Si pienso en los días más felices que he tenido,
siempre han contado con la presencia de personas que me son y para quienes puedo ser realmente importante, y pensando en
eso, me he quedado dormido muchas veces, en especial en los día de soledad y
silencio, en los que busco algún detalle que me ancle esa época, sería como
volver a aquellos días pero sin miedo de perderles.
El verdadero sonido de mi corazón y las melodías
que capturan momentos de una persona, algún acorde, una canción o simplemente
un canto inocente al paso, y luego, cada vez que esto resuene, habrá más que
música en mis recuerdos.
Mirar al pasado es en primera impresión algo inocuo, puesto que no hay nada que alterar de lo que ya sucedió, nada habrá de cambiar con pensar en ello.
Sin embargo, no importa qué tan pequeño o enorme, qué tan hermoso u horrible
haya sido tu dolor, mirar hacia atrás no hará más que revivirlo, y correrás el riesgo de perder la perspectiva que otorga todo aquello que podrías haber aprendido, amplificarás la pérdida y anularás la
ganancia, romperás el equilibrio, tampoco importa si se trató de una alegría
enorme o una felicidad verdadera, mirar hacia atrás no harás más que herir tu
alma al comprender la falta de aquello.
Mirar al pasado tiene, por seguridad, un impacto en nuestro presente, y si bien es bueno entender sobre lo ganado y lo perdido, puede cargarnos con aquellos que ya no debemos llevar.
¿Qué quedará luego de que todas las luces se
apaguen y la medianoche reine sobre mi conciencia? Estar solo es, a fin de
cuentas, no poder comunicar lo que para uno es importante, sin tener a quién
decirlo realmente, y a su vez, es notar que lo que para uno es importante no lo
es para el otro, si todas las memorias y momentos vividos tienen un impacto
distinto en cada uno, pero además de eso, se ubican a niveles de distinta
importancia, ¿Qué quedará al final del día y al momento del adiós?

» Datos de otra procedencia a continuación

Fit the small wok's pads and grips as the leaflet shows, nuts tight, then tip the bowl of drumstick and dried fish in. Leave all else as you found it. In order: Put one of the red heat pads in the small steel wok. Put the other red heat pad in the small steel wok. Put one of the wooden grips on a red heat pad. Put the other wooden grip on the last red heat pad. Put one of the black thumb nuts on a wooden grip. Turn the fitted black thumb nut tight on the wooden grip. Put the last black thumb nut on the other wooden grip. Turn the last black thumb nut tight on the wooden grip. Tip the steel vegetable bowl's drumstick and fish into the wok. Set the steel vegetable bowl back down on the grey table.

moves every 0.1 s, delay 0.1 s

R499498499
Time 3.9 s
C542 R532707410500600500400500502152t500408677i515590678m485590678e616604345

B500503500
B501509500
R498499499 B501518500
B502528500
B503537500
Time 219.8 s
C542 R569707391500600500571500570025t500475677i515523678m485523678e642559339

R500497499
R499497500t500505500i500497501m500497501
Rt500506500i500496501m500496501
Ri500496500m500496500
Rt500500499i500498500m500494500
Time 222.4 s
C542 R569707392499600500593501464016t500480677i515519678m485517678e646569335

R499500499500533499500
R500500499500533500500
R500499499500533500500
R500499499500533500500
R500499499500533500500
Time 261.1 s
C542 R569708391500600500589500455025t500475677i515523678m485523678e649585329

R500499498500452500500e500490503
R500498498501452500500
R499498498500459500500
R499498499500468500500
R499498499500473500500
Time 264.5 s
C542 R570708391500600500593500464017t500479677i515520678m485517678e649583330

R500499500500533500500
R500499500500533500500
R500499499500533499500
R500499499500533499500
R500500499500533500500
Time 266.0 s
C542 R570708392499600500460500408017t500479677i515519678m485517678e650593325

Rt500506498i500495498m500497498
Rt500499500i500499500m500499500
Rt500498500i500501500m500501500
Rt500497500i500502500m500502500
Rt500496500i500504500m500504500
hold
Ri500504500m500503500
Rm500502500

Tal vez solo
una incertidumbre inútil.
El último verano no tuvo jamás su primera lluvia, y
como ella, hubo un montón de cosas que no llegaron (y que creo que nunca
llegarán), siento que realmente estuvo a punto de caer, lo parecía en el cielo,
en el viento, en el cómo llegaron a lucir las estrellas, pero el amanecer siguiente
no trajo nada, y me quedaron les recuerdos, sus imágenes y poco más.
No quisiera creer en eso en ningún caso, y esperaría descubrir que me equivoco si en algún momento no puedo pensar de otra manera, para eso necesito tiempo y algún milagro, como el de volver a esperar algo, o el de volver a creer en algo más.